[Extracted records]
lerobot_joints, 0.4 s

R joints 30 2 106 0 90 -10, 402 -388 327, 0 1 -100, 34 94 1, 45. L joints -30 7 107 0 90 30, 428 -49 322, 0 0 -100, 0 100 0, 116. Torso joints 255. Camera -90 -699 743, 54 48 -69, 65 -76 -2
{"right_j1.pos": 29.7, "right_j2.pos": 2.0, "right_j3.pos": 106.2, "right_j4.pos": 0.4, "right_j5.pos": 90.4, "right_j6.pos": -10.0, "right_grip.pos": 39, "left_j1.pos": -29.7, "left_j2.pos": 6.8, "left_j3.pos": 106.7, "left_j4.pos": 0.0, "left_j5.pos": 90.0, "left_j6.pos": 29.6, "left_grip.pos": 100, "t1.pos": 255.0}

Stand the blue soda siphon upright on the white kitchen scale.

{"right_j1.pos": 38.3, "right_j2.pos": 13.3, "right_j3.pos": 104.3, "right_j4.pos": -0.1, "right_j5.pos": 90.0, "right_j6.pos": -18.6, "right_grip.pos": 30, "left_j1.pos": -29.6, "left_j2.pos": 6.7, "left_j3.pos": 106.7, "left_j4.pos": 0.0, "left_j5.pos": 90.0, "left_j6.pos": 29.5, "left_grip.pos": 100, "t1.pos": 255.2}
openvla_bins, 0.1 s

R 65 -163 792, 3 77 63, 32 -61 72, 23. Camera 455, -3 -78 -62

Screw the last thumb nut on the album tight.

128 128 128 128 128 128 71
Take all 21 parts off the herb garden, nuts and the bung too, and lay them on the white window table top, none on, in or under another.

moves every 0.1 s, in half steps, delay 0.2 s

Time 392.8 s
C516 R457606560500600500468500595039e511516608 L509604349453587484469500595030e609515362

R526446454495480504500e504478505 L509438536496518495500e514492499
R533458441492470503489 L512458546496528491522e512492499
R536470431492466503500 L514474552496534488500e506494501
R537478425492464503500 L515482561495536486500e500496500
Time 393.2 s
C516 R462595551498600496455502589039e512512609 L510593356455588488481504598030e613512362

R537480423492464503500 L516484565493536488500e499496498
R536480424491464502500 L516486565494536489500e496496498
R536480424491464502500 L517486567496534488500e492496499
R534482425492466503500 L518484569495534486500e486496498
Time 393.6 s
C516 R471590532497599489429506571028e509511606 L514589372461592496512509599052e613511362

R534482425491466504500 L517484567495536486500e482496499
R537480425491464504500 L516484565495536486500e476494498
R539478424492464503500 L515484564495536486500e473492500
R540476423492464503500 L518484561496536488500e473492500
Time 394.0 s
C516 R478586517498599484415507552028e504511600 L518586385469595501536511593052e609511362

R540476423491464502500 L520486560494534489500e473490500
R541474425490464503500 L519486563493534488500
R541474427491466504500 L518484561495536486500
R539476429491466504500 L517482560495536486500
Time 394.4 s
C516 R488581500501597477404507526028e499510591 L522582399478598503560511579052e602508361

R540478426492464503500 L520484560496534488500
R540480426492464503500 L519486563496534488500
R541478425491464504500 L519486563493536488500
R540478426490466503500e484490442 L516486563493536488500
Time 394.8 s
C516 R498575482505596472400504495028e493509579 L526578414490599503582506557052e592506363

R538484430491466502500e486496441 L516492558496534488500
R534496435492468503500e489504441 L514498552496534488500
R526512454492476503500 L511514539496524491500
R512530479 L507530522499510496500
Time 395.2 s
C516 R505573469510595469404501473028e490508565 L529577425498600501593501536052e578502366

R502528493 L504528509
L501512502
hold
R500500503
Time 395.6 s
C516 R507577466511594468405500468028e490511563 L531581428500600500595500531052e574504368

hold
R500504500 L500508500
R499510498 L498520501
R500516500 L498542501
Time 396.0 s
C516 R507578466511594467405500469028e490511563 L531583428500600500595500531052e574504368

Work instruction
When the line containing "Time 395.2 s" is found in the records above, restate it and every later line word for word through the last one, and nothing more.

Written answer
Time 395.2 s
C516 R505573469510595469404501473028e490508565 L529577425498600501593501536052e578502366

R502528493 L504528509
L501512502
hold
R500500503
Time 395.6 s
C516 R507577466511594468405500468028e490511563 L531581428500600500595500531052e574504368

hold
R500504500 L500508500
R499510498 L498520501
R500516500 L498542501
Time 396.0 s
C516 R507578466511594467405500469028e490511563 L531583428500600500595500531052e574504368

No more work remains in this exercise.